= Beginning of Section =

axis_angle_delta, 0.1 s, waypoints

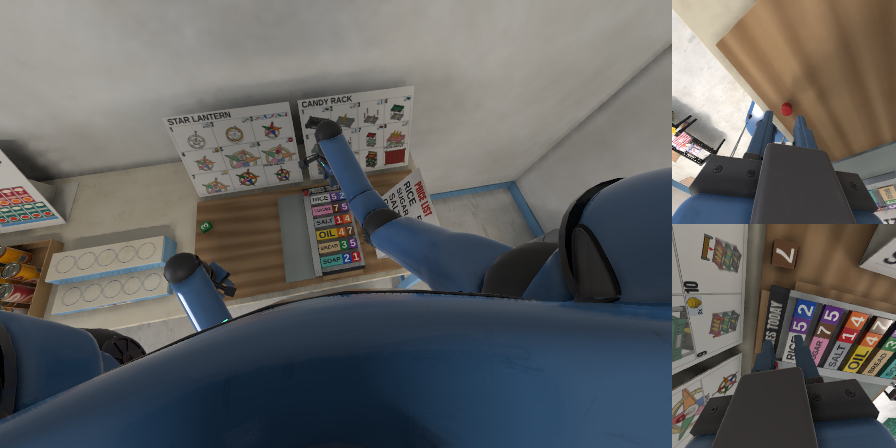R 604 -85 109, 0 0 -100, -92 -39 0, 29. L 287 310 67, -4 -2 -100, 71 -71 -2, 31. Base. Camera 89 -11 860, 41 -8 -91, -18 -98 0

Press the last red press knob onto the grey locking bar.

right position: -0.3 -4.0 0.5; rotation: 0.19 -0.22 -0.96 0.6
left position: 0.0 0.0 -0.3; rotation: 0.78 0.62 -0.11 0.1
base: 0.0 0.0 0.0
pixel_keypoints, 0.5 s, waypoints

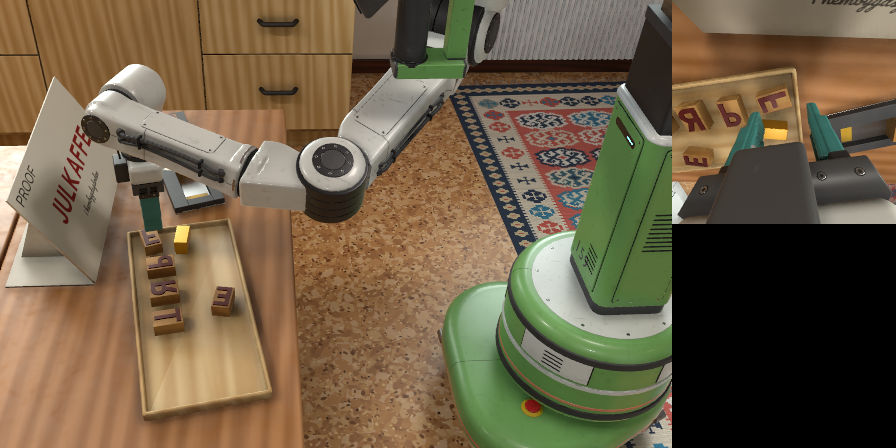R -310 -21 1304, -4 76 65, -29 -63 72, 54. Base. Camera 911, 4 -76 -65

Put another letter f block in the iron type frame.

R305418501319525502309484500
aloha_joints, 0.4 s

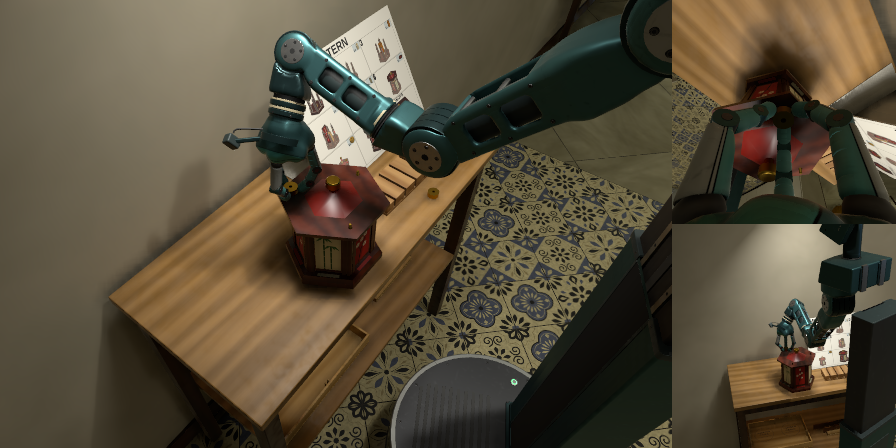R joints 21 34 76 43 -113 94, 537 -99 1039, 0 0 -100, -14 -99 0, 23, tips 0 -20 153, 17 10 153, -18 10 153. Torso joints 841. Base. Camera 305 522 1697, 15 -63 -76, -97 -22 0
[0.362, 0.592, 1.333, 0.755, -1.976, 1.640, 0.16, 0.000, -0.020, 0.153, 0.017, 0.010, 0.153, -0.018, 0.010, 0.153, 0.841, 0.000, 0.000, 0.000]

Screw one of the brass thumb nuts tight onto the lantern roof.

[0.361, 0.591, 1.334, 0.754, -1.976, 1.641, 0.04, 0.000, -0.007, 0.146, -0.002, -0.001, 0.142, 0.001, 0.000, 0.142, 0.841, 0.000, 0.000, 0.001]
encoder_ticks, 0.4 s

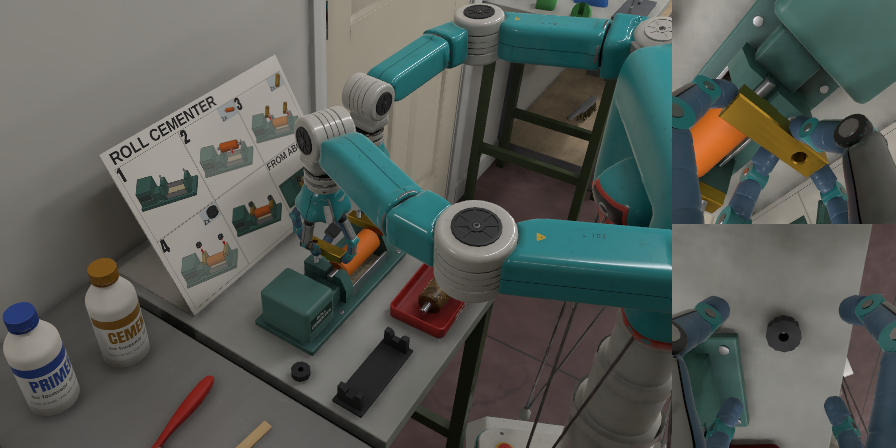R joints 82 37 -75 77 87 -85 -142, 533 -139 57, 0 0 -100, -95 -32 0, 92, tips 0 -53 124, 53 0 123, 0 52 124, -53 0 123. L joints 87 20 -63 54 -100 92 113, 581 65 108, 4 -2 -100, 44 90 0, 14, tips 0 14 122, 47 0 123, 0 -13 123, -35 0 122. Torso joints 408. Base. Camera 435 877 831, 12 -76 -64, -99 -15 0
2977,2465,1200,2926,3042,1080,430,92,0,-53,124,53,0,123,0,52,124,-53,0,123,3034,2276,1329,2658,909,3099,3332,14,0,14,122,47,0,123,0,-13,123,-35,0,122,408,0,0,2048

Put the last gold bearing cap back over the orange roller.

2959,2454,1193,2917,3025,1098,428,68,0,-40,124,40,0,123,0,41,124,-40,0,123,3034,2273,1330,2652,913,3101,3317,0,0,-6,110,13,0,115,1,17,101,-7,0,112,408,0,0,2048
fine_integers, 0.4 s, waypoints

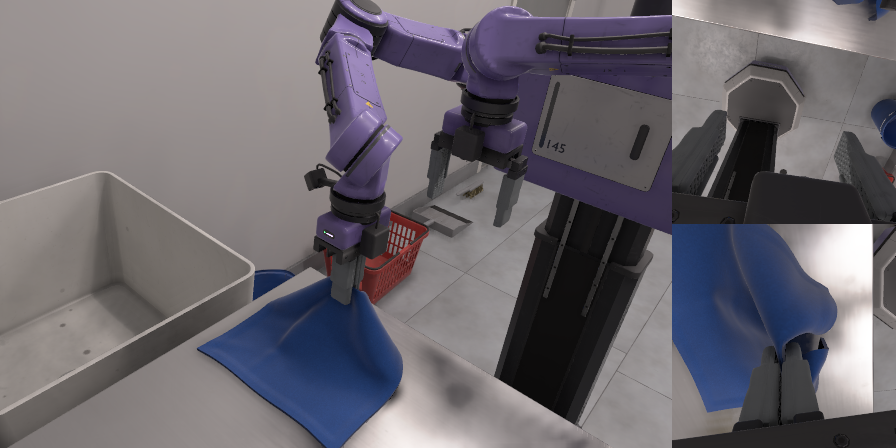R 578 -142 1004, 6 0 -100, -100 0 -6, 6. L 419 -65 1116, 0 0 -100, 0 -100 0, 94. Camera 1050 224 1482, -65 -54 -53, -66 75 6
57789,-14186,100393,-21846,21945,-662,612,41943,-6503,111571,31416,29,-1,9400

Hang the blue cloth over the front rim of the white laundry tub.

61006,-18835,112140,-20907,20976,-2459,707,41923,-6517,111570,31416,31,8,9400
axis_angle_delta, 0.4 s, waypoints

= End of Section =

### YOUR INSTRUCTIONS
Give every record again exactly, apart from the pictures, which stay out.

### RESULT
axis_angle_delta, 0.1 s, waypoints

R 604 -85 109, 0 0 -100, -92 -39 0, 29. L 287 310 67, -4 -2 -100, 71 -71 -2, 31. Base. Camera 89 -11 860, 41 -8 -91, -18 -98 0

Press the last red press knob onto the grey locking bar.

right position: -0.3 -4.0 0.5; rotation: 0.19 -0.22 -0.96 0.6
left position: 0.0 0.0 -0.3; rotation: 0.78 0.62 -0.11 0.1
base: 0.0 0.0 0.0
pixel_keypoints, 0.5 s, waypoints

R -310 -21 1304, -4 76 65, -29 -63 72, 54. Base. Camera 911, 4 -76 -65

Put another letter f block in the iron type frame.

R305418501319525502309484500
aloha_joints, 0.4 s

R joints 21 34 76 43 -113 94, 537 -99 1039, 0 0 -100, -14 -99 0, 23, tips 0 -20 153, 17 10 153, -18 10 153. Torso joints 841. Base. Camera 305 522 1697, 15 -63 -76, -97 -22 0
[0.362, 0.592, 1.333, 0.755, -1.976, 1.640, 0.16, 0.000, -0.020, 0.153, 0.017, 0.010, 0.153, -0.018, 0.010, 0.153, 0.841, 0.000, 0.000, 0.000]

Screw one of the brass thumb nuts tight onto the lantern roof.

[0.361, 0.591, 1.334, 0.754, -1.976, 1.641, 0.04, 0.000, -0.007, 0.146, -0.002, -0.001, 0.142, 0.001, 0.000, 0.142, 0.841, 0.000, 0.000, 0.001]
encoder_ticks, 0.4 s

R joints 82 37 -75 77 87 -85 -142, 533 -139 57, 0 0 -100, -95 -32 0, 92, tips 0 -53 124, 53 0 123, 0 52 124, -53 0 123. L joints 87 20 -63 54 -100 92 113, 581 65 108, 4 -2 -100, 44 90 0, 14, tips 0 14 122, 47 0 123, 0 -13 123, -35 0 122. Torso joints 408. Base. Camera 435 877 831, 12 -76 -64, -99 -15 0
2977,2465,1200,2926,3042,1080,430,92,0,-53,124,53,0,123,0,52,124,-53,0,123,3034,2276,1329,2658,909,3099,3332,14,0,14,122,47,0,123,0,-13,123,-35,0,122,408,0,0,2048

Put the last gold bearing cap back over the orange roller.

2959,2454,1193,2917,3025,1098,428,68,0,-40,124,40,0,123,0,41,124,-40,0,123,3034,2273,1330,2652,913,3101,3317,0,0,-6,110,13,0,115,1,17,101,-7,0,112,408,0,0,2048
fine_integers, 0.4 s, waypoints

R 578 -142 1004, 6 0 -100, -100 0 -6, 6. L 419 -65 1116, 0 0 -100, 0 -100 0, 94. Camera 1050 224 1482, -65 -54 -53, -66 75 6
57789,-14186,100393,-21846,21945,-662,612,41943,-6503,111571,31416,29,-1,9400

Hang the blue cloth over the front rim of the white laundry tub.

61006,-18835,112140,-20907,20976,-2459,707,41923,-6517,111570,31416,31,8,9400
axis_angle_delta, 0.4 s, waypoints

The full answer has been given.